Hailey abaixou a cabeça.
— Ela disse para deixá-lo criar sua filha primeiro. Depois, quando Hailey tivesse idade suficiente para entender o significado de família, seria ela quem escolheria o momento.
— Ela encontrou o bilhete que a mãe deixou para ela. É por isso que estamos aqui.
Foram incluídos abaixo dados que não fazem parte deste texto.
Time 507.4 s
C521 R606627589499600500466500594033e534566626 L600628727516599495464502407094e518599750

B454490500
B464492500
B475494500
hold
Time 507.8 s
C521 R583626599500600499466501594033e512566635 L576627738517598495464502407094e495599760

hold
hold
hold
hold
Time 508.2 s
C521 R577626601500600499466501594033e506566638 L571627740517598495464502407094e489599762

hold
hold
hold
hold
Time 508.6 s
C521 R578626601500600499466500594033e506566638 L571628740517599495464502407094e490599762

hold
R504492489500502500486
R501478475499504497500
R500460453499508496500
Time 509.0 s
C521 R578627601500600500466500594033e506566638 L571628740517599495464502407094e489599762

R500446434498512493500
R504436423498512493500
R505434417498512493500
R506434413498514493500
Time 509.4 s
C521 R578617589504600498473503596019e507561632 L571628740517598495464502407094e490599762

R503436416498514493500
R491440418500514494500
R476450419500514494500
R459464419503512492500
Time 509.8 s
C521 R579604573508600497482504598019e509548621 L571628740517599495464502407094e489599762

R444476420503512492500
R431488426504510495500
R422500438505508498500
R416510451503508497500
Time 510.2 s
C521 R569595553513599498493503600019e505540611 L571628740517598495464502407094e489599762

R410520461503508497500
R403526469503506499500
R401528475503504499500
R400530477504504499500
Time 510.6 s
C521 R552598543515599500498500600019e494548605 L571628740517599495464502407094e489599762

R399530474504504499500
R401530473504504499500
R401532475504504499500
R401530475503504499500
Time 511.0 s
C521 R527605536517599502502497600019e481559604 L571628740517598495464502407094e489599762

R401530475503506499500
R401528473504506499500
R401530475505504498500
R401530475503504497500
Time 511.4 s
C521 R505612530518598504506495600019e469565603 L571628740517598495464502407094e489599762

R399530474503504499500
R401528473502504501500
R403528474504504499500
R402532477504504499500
Mais tarde eu descobriria que Hailey encontrou esse segundo bilhete em uma caixa no sótão, debaixo de uma manta de bebê e de uma pulseira hospitalar.
No verso, com tinta já desbotada, sua mãe escrevera:
*"Quando você estiver crescida, peça para ele ficar ao seu lado. Traga-o para casa."*
O zelador ergueu a carta.
— Meu querido marido — leu.
Sua voz deixou de parecer dele.
Era a voz dela.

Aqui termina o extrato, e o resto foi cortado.